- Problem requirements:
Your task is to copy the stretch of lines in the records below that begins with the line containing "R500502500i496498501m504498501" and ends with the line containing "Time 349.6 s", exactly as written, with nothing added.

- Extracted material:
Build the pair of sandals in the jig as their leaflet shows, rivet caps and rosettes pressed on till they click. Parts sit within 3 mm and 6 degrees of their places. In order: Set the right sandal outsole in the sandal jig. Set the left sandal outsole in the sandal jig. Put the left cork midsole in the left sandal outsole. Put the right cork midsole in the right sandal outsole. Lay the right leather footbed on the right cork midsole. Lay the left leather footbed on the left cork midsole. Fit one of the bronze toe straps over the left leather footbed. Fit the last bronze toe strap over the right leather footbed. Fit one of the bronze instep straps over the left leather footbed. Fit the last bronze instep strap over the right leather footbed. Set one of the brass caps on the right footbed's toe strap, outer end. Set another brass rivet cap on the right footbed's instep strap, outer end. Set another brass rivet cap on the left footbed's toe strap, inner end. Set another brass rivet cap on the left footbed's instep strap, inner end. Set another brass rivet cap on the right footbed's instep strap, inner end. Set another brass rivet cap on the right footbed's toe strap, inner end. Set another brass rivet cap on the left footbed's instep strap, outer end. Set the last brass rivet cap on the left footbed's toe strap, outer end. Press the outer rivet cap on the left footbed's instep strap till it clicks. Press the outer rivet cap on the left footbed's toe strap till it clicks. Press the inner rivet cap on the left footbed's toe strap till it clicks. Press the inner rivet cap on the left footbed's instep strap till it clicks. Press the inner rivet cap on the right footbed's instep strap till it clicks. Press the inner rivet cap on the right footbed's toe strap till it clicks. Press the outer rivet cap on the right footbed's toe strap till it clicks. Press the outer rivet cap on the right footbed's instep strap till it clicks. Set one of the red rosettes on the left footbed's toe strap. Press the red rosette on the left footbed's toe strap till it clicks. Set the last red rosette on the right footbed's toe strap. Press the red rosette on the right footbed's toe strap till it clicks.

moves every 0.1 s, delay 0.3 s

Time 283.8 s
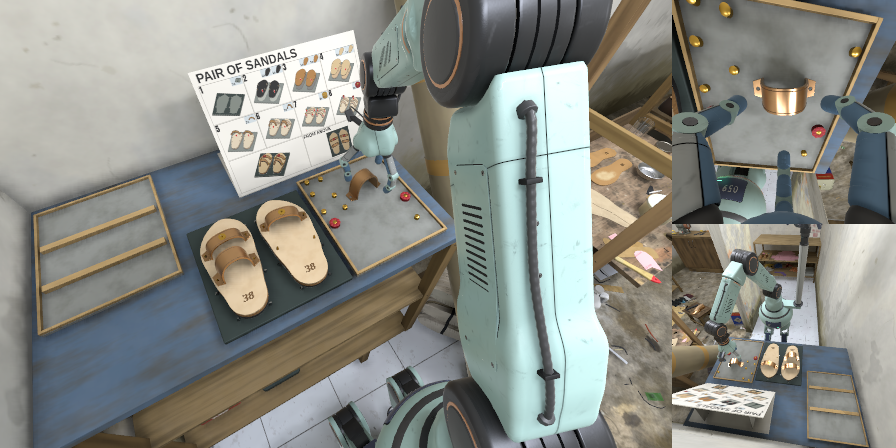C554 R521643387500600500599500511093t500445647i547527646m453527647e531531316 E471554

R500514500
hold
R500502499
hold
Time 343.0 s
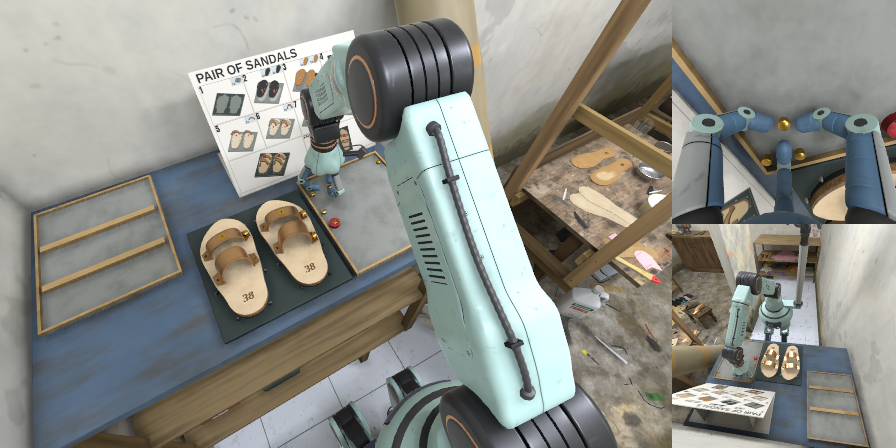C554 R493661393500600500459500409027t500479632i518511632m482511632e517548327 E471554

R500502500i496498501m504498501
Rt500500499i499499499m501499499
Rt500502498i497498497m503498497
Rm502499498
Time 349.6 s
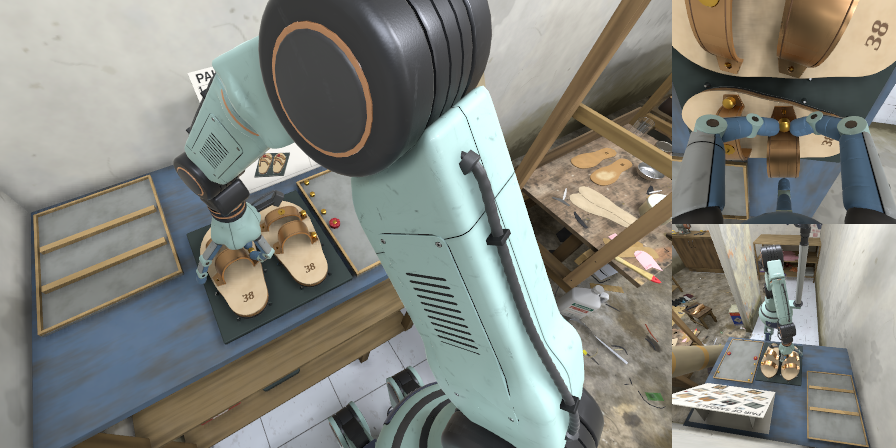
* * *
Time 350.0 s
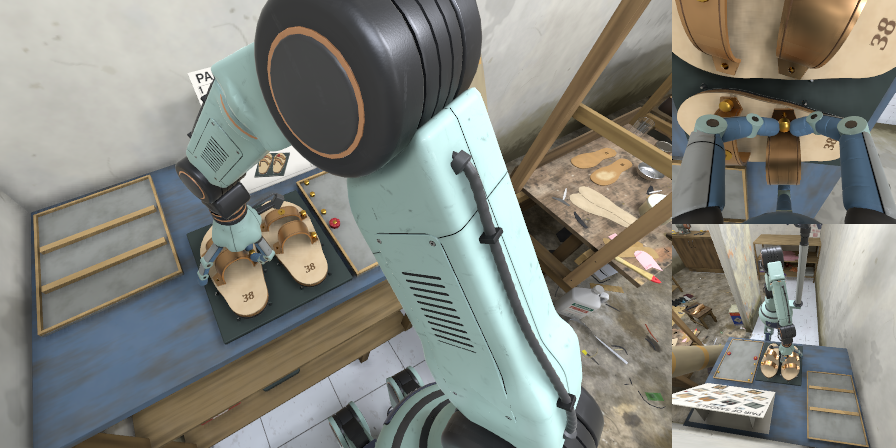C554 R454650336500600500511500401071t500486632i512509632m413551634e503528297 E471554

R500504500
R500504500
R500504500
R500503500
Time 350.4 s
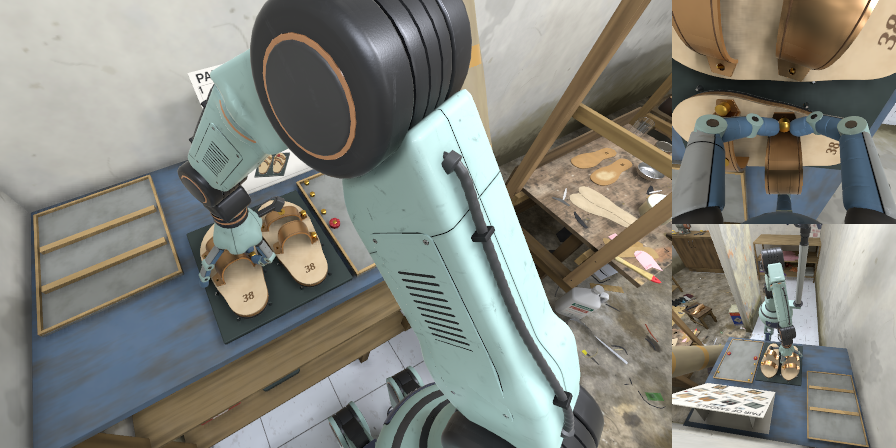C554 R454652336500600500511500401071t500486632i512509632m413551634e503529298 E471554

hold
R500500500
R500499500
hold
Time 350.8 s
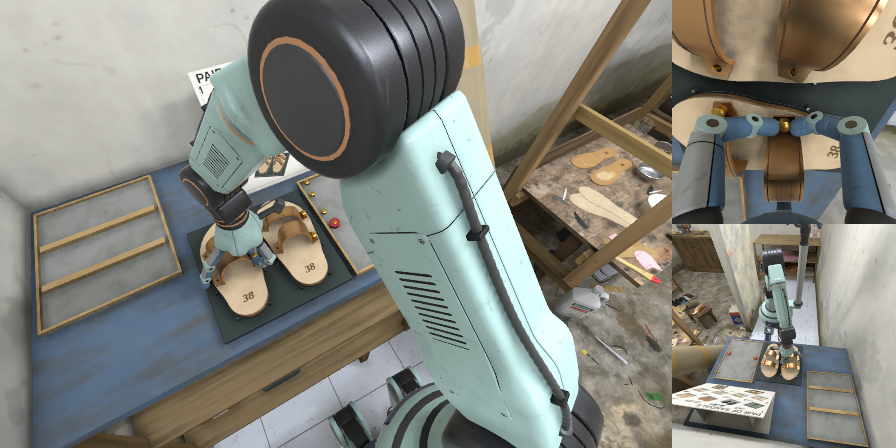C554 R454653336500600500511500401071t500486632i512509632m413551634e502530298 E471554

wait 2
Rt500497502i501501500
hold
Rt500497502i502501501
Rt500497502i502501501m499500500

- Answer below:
R500502500i496498501m504498501
Rt500500499i499499499m501499499
Rt500502498i497498497m503498497
Rm502499498
Time 349.6 s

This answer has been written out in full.